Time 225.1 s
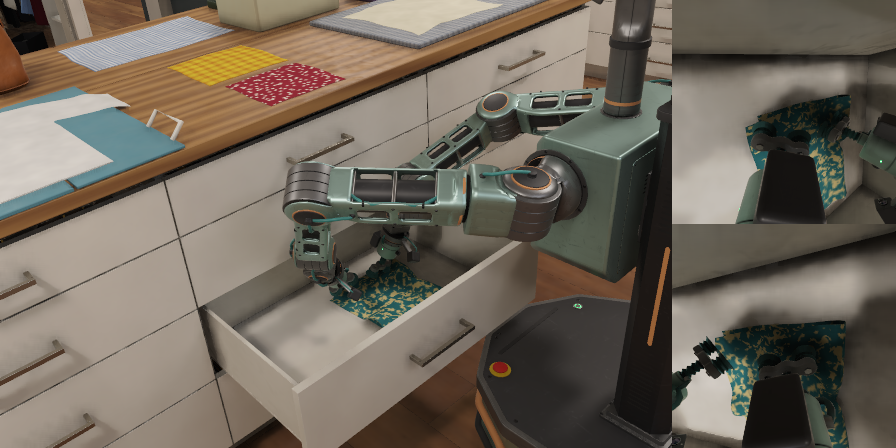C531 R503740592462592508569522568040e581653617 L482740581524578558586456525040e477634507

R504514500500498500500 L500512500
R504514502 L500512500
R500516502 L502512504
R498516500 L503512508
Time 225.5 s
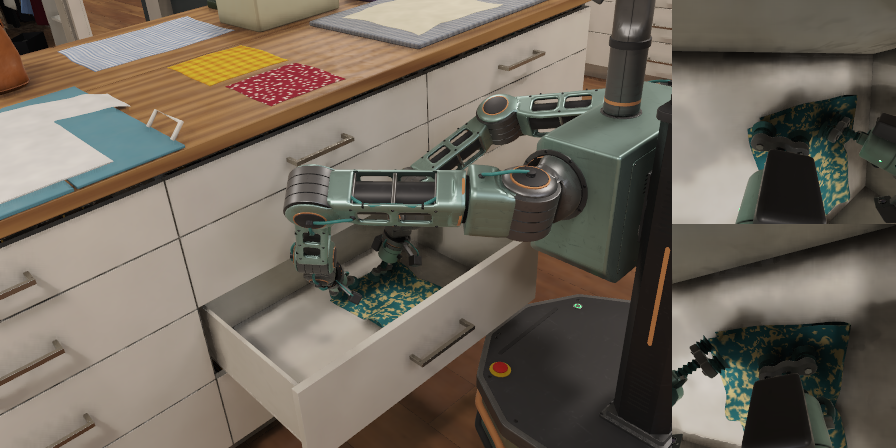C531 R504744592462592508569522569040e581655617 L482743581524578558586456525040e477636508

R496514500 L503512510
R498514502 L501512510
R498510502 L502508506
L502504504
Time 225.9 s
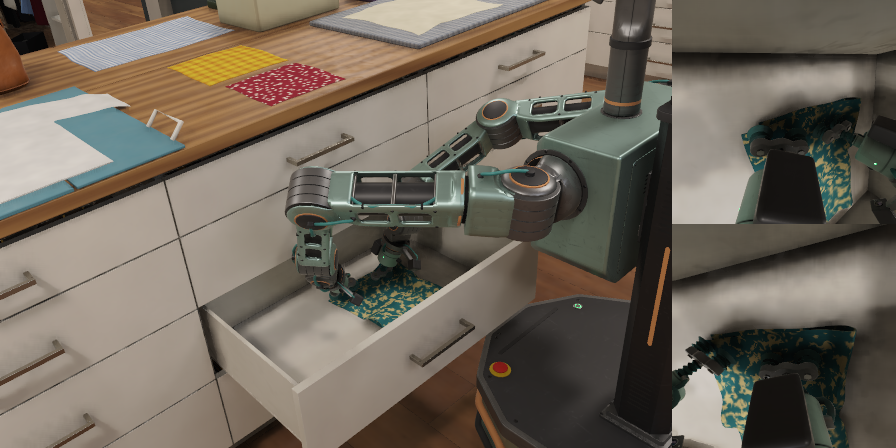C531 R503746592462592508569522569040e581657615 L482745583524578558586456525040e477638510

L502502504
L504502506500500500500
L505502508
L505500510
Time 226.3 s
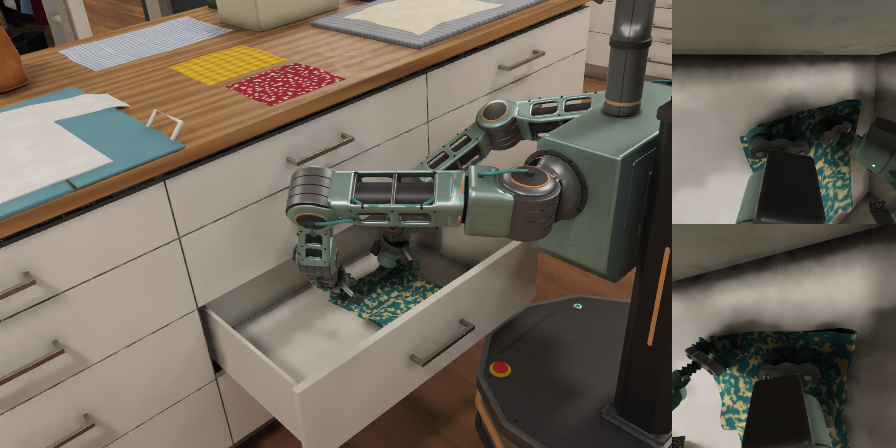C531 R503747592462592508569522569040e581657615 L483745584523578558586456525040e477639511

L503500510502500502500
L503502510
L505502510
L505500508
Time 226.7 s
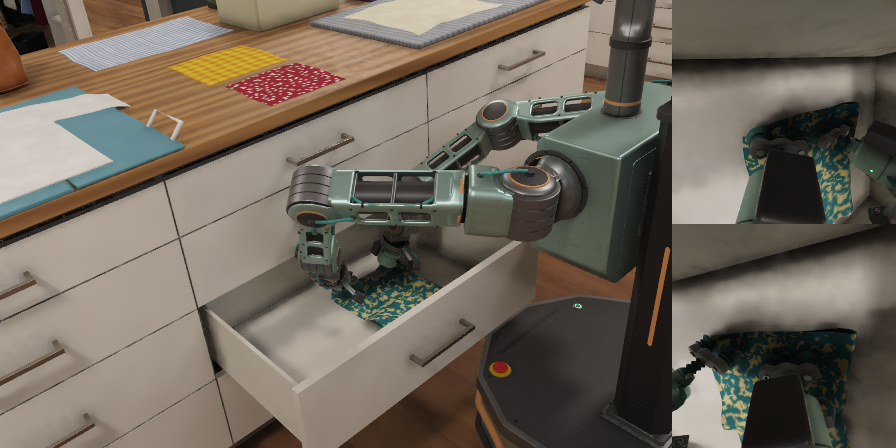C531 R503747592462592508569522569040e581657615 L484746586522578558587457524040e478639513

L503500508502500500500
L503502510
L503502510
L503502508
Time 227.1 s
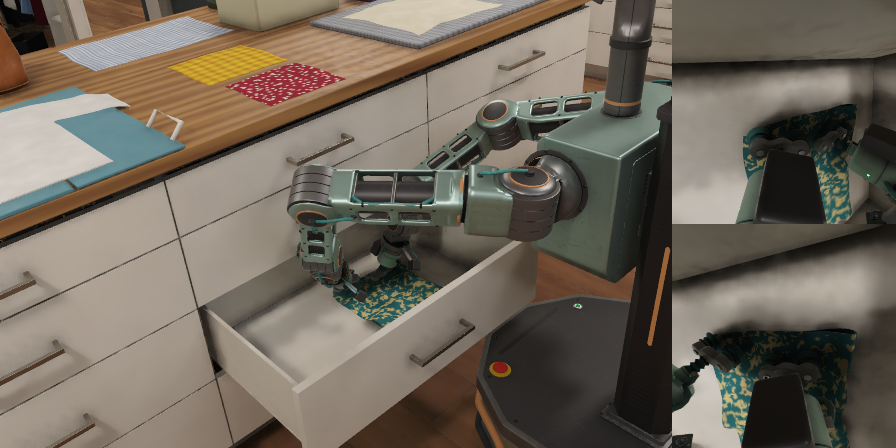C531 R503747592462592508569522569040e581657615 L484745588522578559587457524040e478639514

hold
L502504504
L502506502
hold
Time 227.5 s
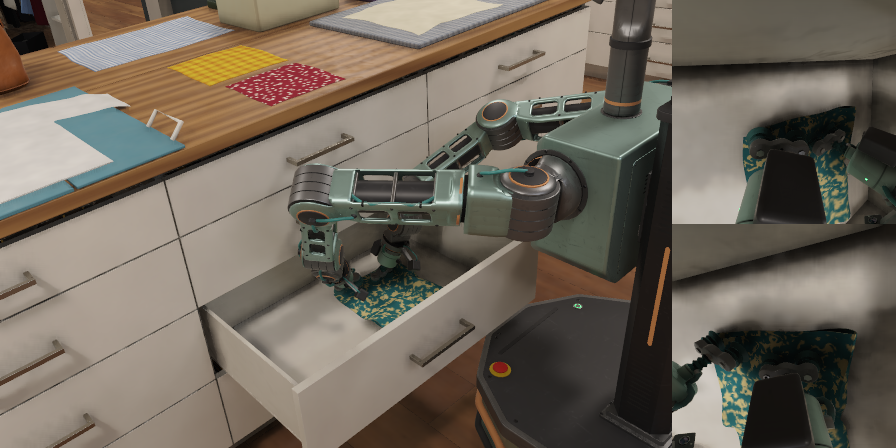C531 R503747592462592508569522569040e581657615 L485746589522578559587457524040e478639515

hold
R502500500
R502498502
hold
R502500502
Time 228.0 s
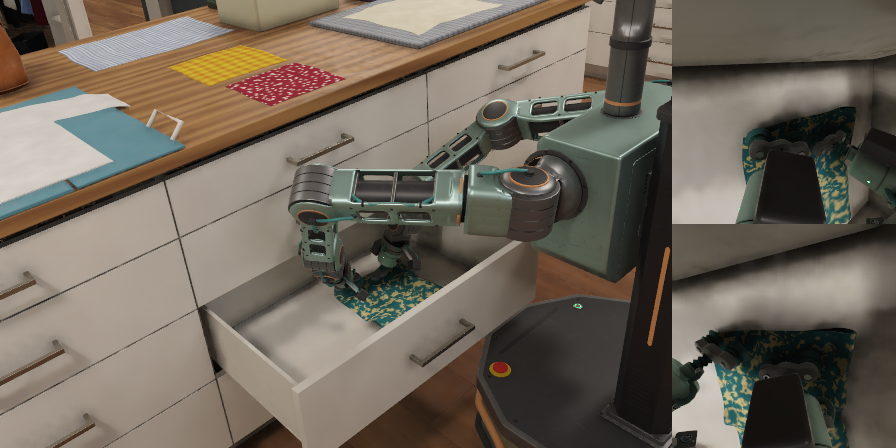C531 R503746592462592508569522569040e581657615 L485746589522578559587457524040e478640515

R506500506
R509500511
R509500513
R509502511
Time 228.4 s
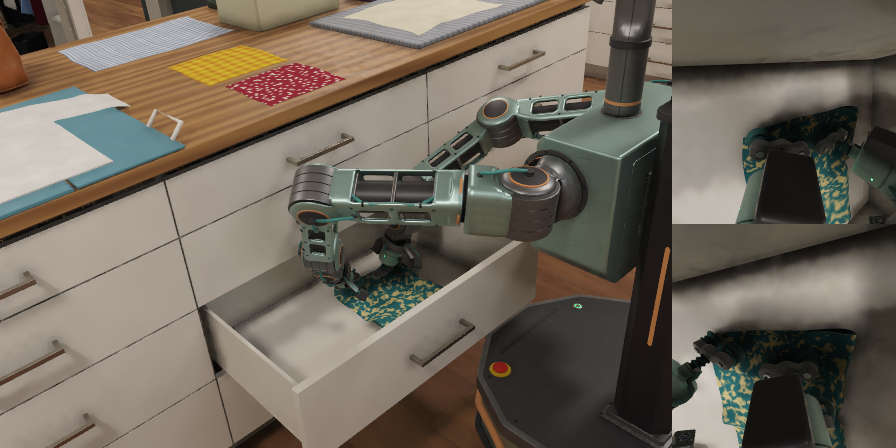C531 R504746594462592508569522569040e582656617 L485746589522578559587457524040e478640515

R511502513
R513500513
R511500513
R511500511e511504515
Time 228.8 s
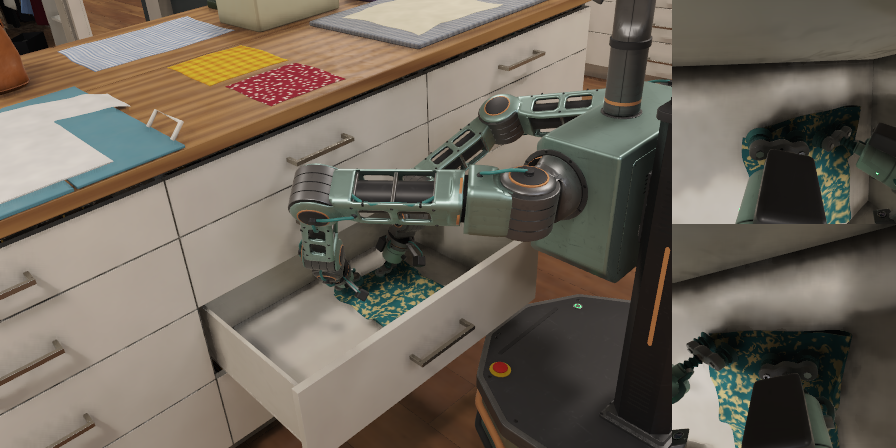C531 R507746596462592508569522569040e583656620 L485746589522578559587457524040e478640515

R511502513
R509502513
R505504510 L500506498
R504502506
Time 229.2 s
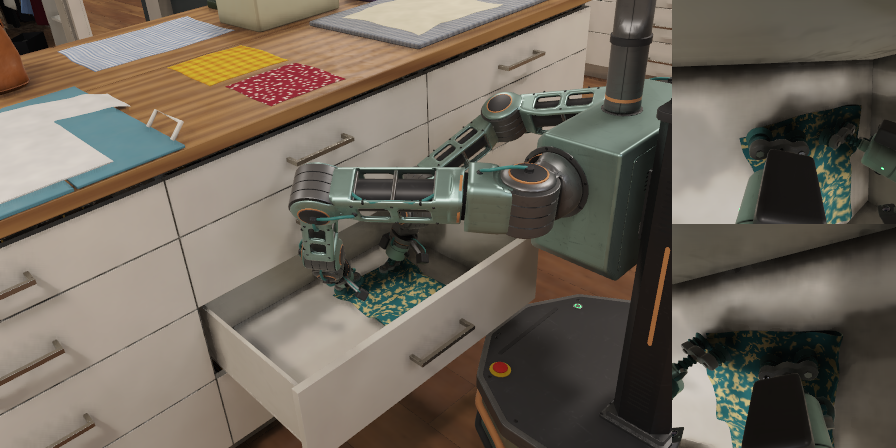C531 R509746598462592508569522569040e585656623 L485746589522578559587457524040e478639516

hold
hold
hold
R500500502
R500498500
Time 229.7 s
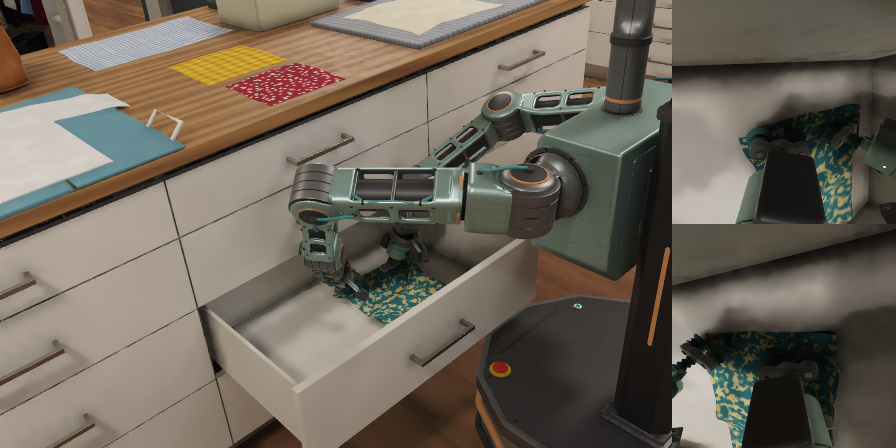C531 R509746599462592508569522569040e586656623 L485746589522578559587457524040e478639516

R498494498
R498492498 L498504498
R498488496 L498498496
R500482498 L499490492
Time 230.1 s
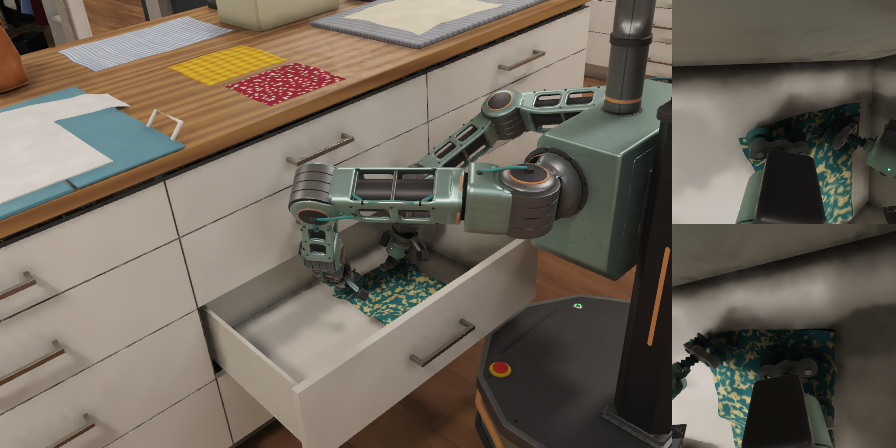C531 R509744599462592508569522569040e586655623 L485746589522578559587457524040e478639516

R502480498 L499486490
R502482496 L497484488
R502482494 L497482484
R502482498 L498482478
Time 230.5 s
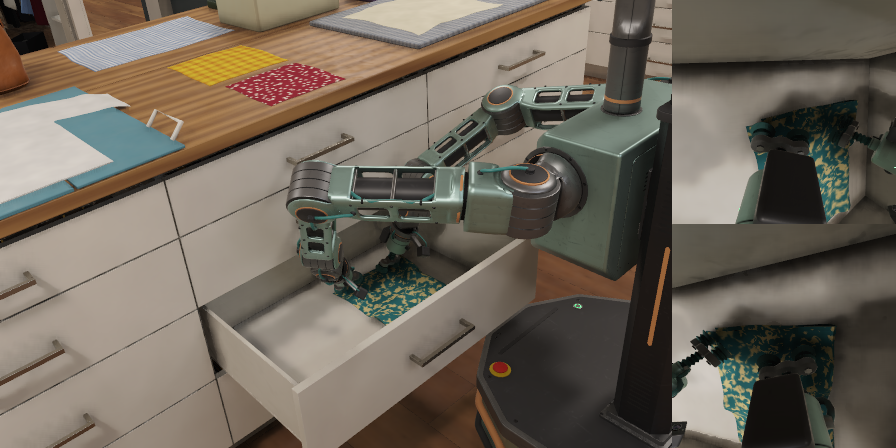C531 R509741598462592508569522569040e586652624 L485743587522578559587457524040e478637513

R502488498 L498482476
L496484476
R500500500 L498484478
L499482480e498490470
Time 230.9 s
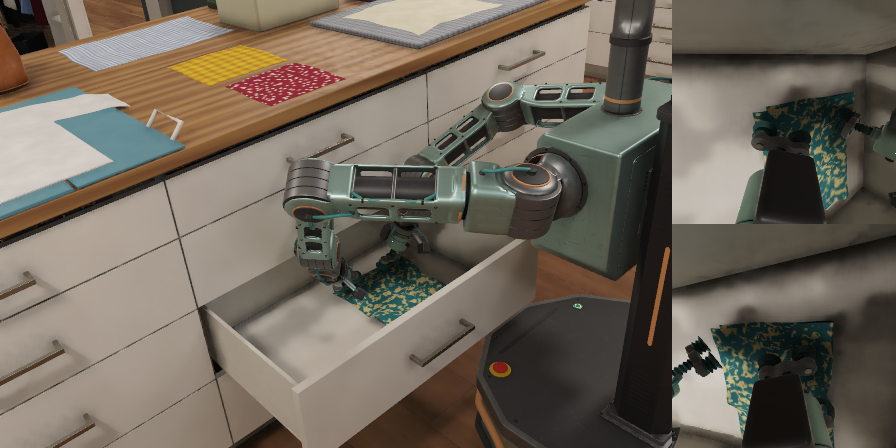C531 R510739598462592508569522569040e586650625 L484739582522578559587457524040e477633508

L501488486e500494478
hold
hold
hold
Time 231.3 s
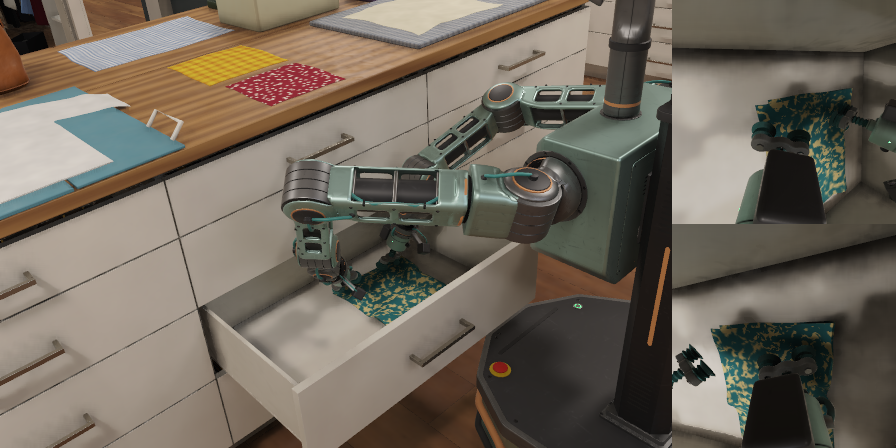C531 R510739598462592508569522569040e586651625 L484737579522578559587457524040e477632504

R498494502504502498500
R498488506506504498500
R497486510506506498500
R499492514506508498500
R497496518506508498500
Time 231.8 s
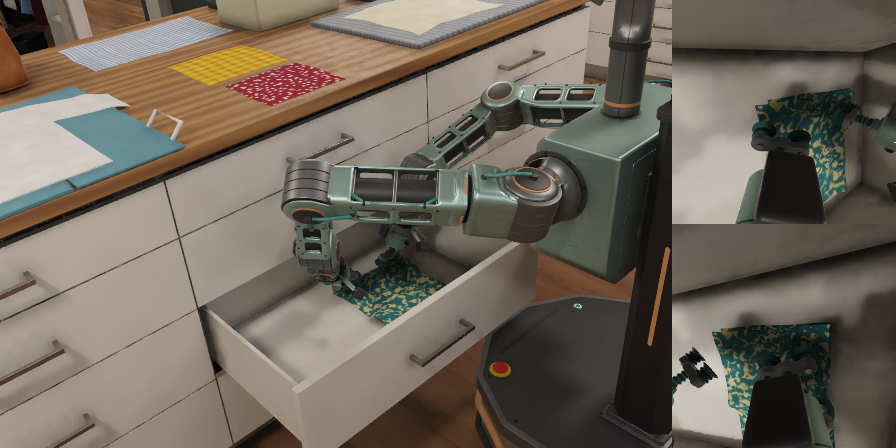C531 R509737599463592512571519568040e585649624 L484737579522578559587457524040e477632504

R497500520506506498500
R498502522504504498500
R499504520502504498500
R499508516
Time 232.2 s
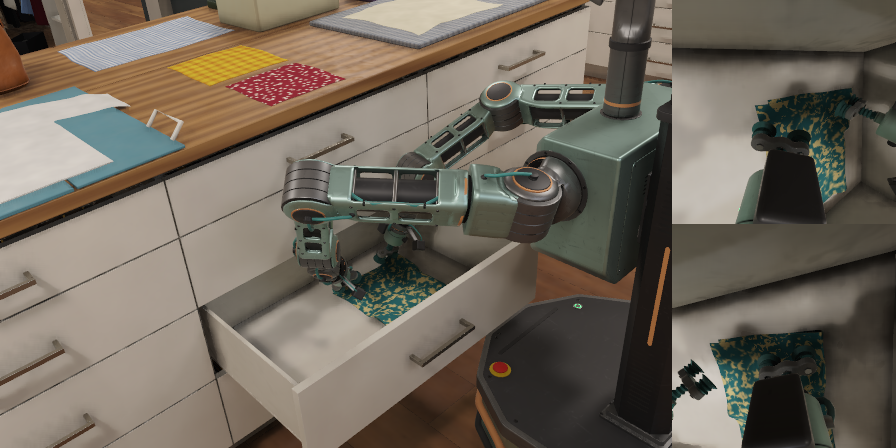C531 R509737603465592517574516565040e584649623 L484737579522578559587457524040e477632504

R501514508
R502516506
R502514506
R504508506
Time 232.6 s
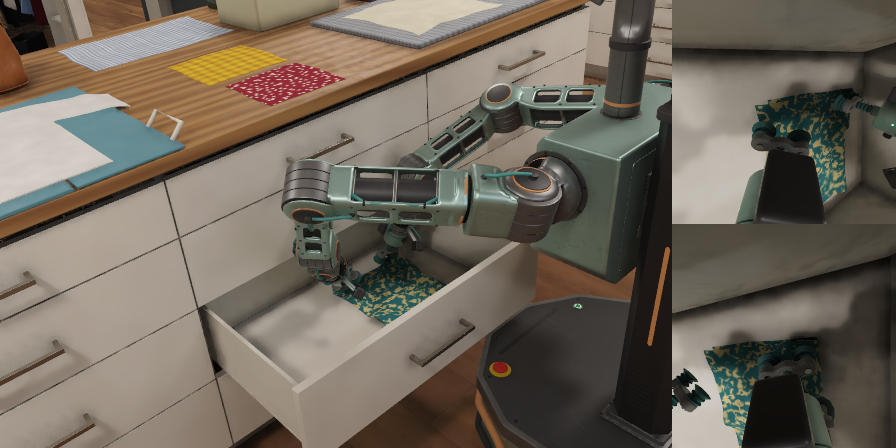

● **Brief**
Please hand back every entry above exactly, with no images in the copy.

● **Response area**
Time 225.1 s
C531 R503740592462592508569522568040e581653617 L482740581524578558586456525040e477634507

R504514500500498500500 L500512500
R504514502 L500512500
R500516502 L502512504
R498516500 L503512508
Time 225.5 s
C531 R504744592462592508569522569040e581655617 L482743581524578558586456525040e477636508

R496514500 L503512510
R498514502 L501512510
R498510502 L502508506
L502504504
Time 225.9 s
C531 R503746592462592508569522569040e581657615 L482745583524578558586456525040e477638510

L502502504
L504502506500500500500
L505502508
L505500510
Time 226.3 s
C531 R503747592462592508569522569040e581657615 L483745584523578558586456525040e477639511

L503500510502500502500
L503502510
L505502510
L505500508
Time 226.7 s
C531 R503747592462592508569522569040e581657615 L484746586522578558587457524040e478639513

L503500508502500500500
L503502510
L503502510
L503502508
Time 227.1 s
C531 R503747592462592508569522569040e581657615 L484745588522578559587457524040e478639514

hold
L502504504
L502506502
hold
Time 227.5 s
C531 R503747592462592508569522569040e581657615 L485746589522578559587457524040e478639515

hold
R502500500
R502498502
hold
R502500502
Time 228.0 s
C531 R503746592462592508569522569040e581657615 L485746589522578559587457524040e478640515

R506500506
R509500511
R509500513
R509502511
Time 228.4 s
C531 R504746594462592508569522569040e582656617 L485746589522578559587457524040e478640515

R511502513
R513500513
R511500513
R511500511e511504515
Time 228.8 s
C531 R507746596462592508569522569040e583656620 L485746589522578559587457524040e478640515

R511502513
R509502513
R505504510 L500506498
R504502506
Time 229.2 s
C531 R509746598462592508569522569040e585656623 L485746589522578559587457524040e478639516

hold
hold
hold
R500500502
R500498500
Time 229.7 s
C531 R509746599462592508569522569040e586656623 L485746589522578559587457524040e478639516

R498494498
R498492498 L498504498
R498488496 L498498496
R500482498 L499490492
Time 230.1 s
C531 R509744599462592508569522569040e586655623 L485746589522578559587457524040e478639516

R502480498 L499486490
R502482496 L497484488
R502482494 L497482484
R502482498 L498482478
Time 230.5 s
C531 R509741598462592508569522569040e586652624 L485743587522578559587457524040e478637513

R502488498 L498482476
L496484476
R500500500 L498484478
L499482480e498490470
Time 230.9 s
C531 R510739598462592508569522569040e586650625 L484739582522578559587457524040e477633508

L501488486e500494478
hold
hold
hold
Time 231.3 s
C531 R510739598462592508569522569040e586651625 L484737579522578559587457524040e477632504

R498494502504502498500
R498488506506504498500
R497486510506506498500
R499492514506508498500
R497496518506508498500
Time 231.8 s
C531 R509737599463592512571519568040e585649624 L484737579522578559587457524040e477632504

R497500520506506498500
R498502522504504498500
R499504520502504498500
R499508516
Time 232.2 s
C531 R509737603465592517574516565040e584649623 L484737579522578559587457524040e477632504

R501514508
R502516506
R502514506
R504508506
Time 232.6 s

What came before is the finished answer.